NeurIPS 2019 is the 33rd annual conference on Neural Information Processing Systems. Once again the recordings are online, and here are a few that caught my eye.
I’ve linked to the individual videos below, along with my notes, but in summary:
- Machine Learning for Computational Biology and Health is a wide-raging tour of ML in those domains.
- From System 1 Deep Learning to System 2 Deep Learning outlines a road-map to deep-learning addressing symbolic (conscious) reasoning.
- Representation Learning and Fairness, a modular framework for algorithmic fairness.
Machine Learning for Computational Biology and Health (Anna Goldenberg, Barbara Engelhardt)
A two-hour firehose tutorial on the application of ML in biology (research) and clinical settings.
It’s great to get a run-down on the challenges (large feature sets, small sample size; missing data is not random, to name two) and a tour of applications. And it’s an extensive tour: genetics, epigenetics, transcriptomics, proteomics, microbiome (briefly).
The second half focuses more on clinic data: patient modelling, predicting (for example) heart attack, problems and lessons from working with clinicians). This quote was great, as a reminder that nicely cleaned-up data isn’t going to cut it in the clinic:
“This is actually a must. If you’re working in a clinical context, irregularly sampled data is the only kind of data you will get. Irregular sampled with messiness. There is no way around that.” (1:27:25)
Papers and need to chase down:
- Evaluation of Deep Learning Strategies for Nucleus Segmentation in Fluorescence Images
- Why most discovered true associations are inflated
- ChromHMM: automating chromatin state discovery and characterization
- SAIL: Symposium on Artificial Intelligence for Learning Health Systems
- ACM CHIL: ACM Conference on Health, Inference, and Learning
- ML4HC: Machine Learning for Healthcare
- ProbGen: Probabilistic Modeling in Genomics Conference
- Fair ML for health
Watch the recording.
From System 1 Deep Learning to System 2 Deep Learning (Yoshua Bengio)
It’s been a long time since I heard anyone talking about how symbolic processing fits into neural-style computation. There’s been a lot going on in this area, but the last time I touched on this seriously was back in 1990s with Pollack’s Recursive Distributed Representations work.
The talk is outlining a series of challenges, and a way through them, for deep learning to move to system 2 cognition. In particular, it’s not a matter of getting more data and building bigger models. Instead, it’s looking at variables and trying to capture higher-level causation (beyond what you can find in pixel-level data).

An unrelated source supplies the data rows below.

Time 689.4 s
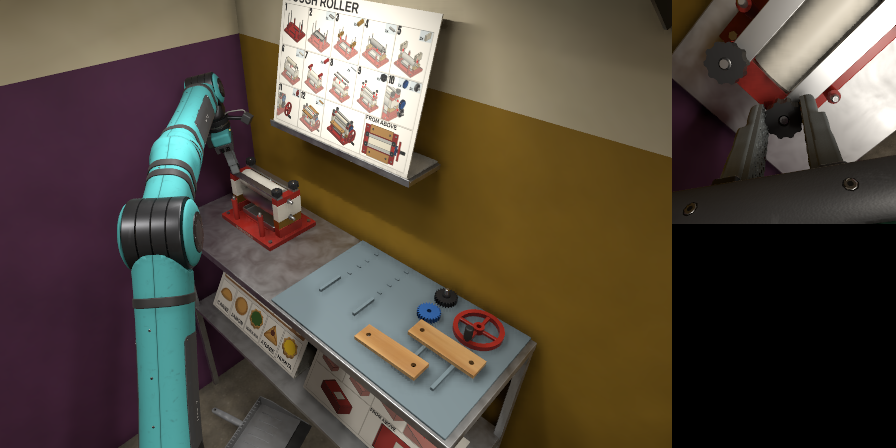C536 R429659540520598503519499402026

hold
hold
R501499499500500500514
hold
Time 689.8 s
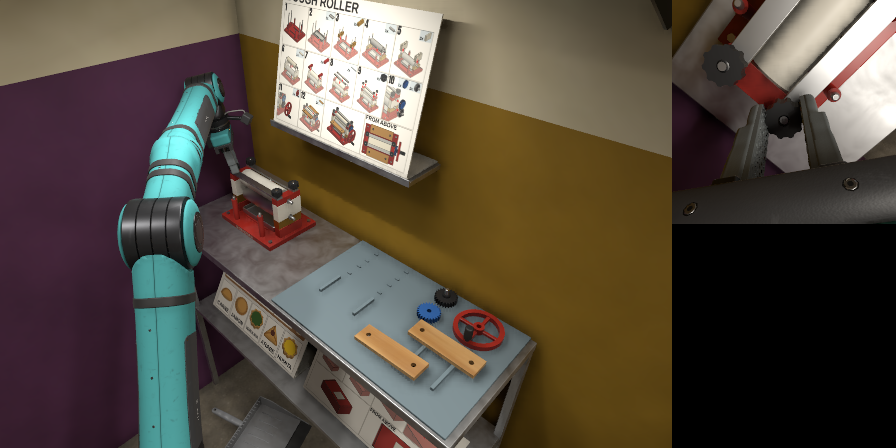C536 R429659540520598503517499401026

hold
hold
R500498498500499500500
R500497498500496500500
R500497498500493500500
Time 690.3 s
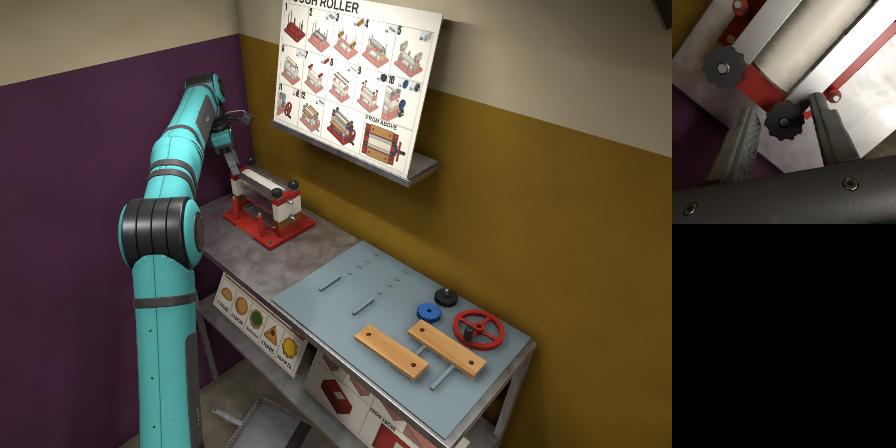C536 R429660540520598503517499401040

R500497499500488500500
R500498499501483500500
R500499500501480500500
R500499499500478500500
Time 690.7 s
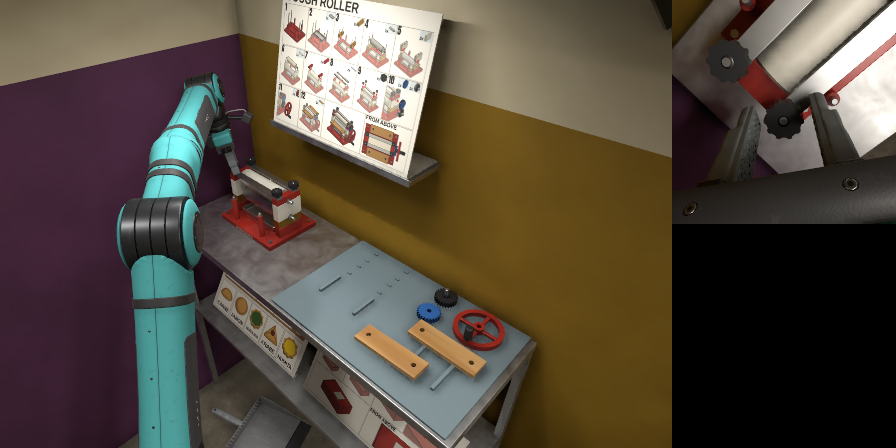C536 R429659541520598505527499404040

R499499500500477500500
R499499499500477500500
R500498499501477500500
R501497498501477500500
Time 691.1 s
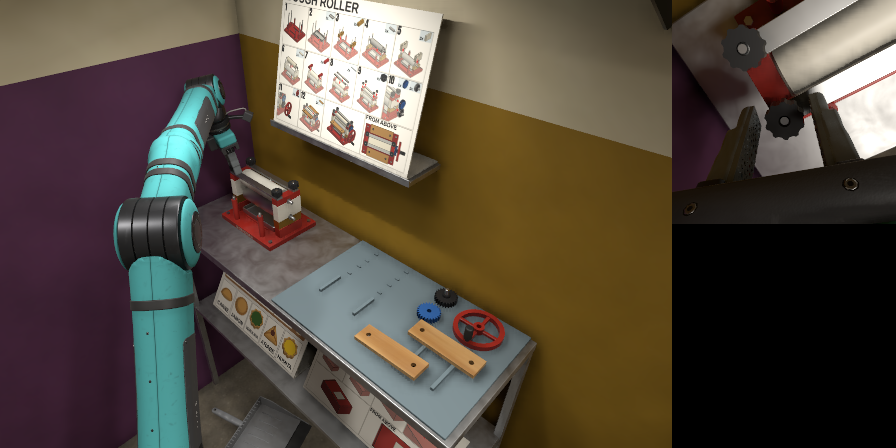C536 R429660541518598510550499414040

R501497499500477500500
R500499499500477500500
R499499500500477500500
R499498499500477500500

Interestingly, Bengio isn’t looking a bolting symbolic systems on-top of networks. He wants to implement symbolic processing in a neural architecture.
Papers for me to follow-up on:
- Bengio (2017) The Consciousness Prior
- Bengio, Bengio & Cloutier (1991) Learning a synaptic learning rule
- Ortega et al. (2019) Meta-learning of Sequential Strategies
- Bengio et al. (2019) A Meta-Transfer Objective for Learning to Disentangle Causal Mechanisms
Here’s the recording.
Representation Learning and Fairness (Sanmi Koyejo)

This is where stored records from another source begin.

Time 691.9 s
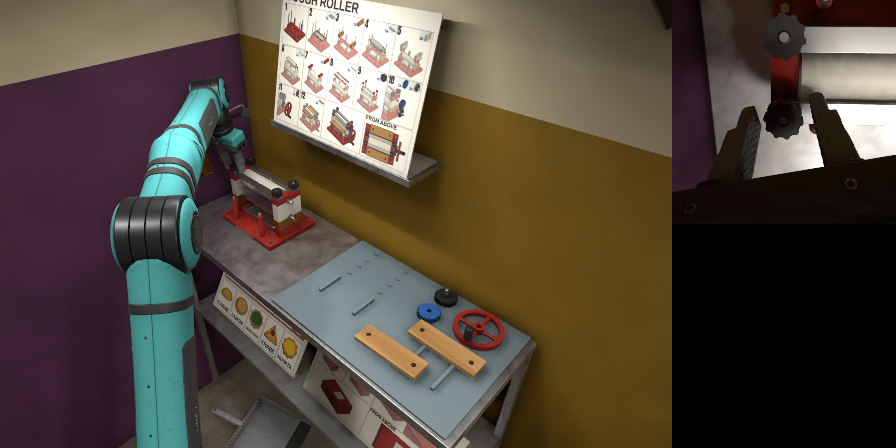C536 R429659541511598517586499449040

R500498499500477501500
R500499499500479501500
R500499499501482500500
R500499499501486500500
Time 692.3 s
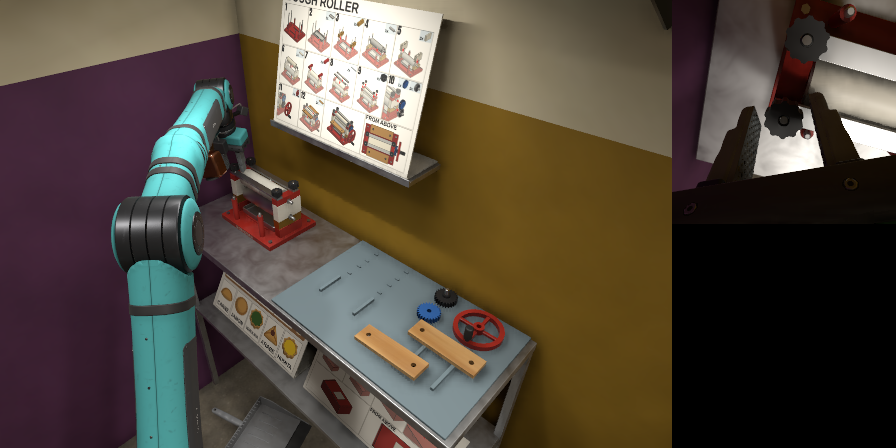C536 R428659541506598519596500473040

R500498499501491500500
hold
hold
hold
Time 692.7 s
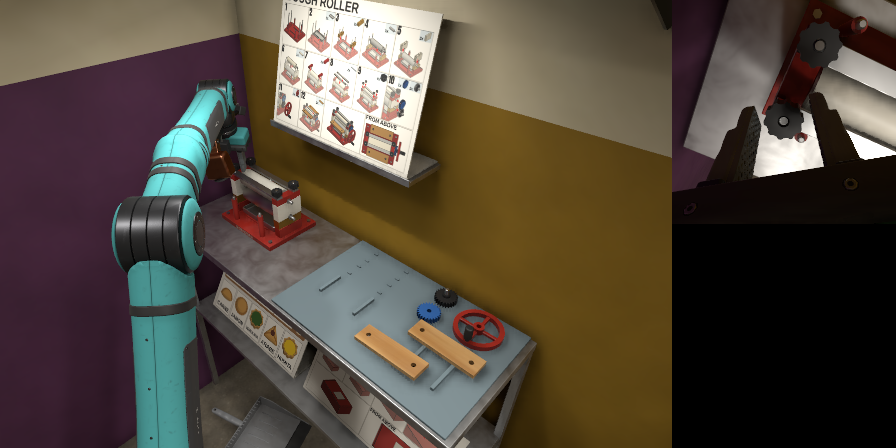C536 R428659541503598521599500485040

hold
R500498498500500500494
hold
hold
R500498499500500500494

The focus here is on separating fairness from the machine learning model. The fairness parts (data regulator, data producer) are before the model, so that the model can ignore fairness. It’s a fascinating idea explored in this two hour tutorial.
It is not magic: you have to define fairness as a “data regular”. One example given was individual fairness, where similar inputs (according to some metric you define) should produce similar outputs.
With a way to measure fairness, the “data producer” can then transform data sets to learn a “fair” representation. This is the point where the “representation learning” of the title comes into things. Representation learning is one way to compute a data summary. That means going from a high dimensional representation to a lower one (like PCA). What’s supposed to happen is points that should be treated similarly are moved to be closer together in the representation space. Learning this transformation is the job of the “data producer”.
The “data user” learns a model to perform some task (credit rating, for example) using the sanitised data from the data producer. You’ll want to audit the data user (e.g., the predictions made) to check they are fair as defined by the data regulator.
It appears the trick here is trading-off fairness and performance.
- McNamara, Ong and Williamson (2019) Costs and Benefits of Fair Representation Learning PDF
- Hiranandani et al. (2019) Multiclass Performance Metric Elicitation
- Weinberger and Saul (2009) Distance Metric Learning for Large Margin Nearest Neighbor Classification
- Zemel et al. (2013) Learning Fair Representations PDF
- Louizos et al. (2016) The Variational Fair Autoencoder
- Song et al. (2018) Learning Controllable Fair Representations
- Creager et al. (2019) Flexibly Fair Representation Learning by Disentanglement
- Locatello et al. (2019) On the Fairness of Disentangled Representations
This is an entire area I didn’t realise was so far advanced. Go watch the tutorial if you’re interested. It’s really well done.
There’s much more
There are over 250 presentations online already. Topics cover technical aspects of ML, but there are also many domain specific talks: climate change, creativity and design, and what seems to me as a lot of health and biology content.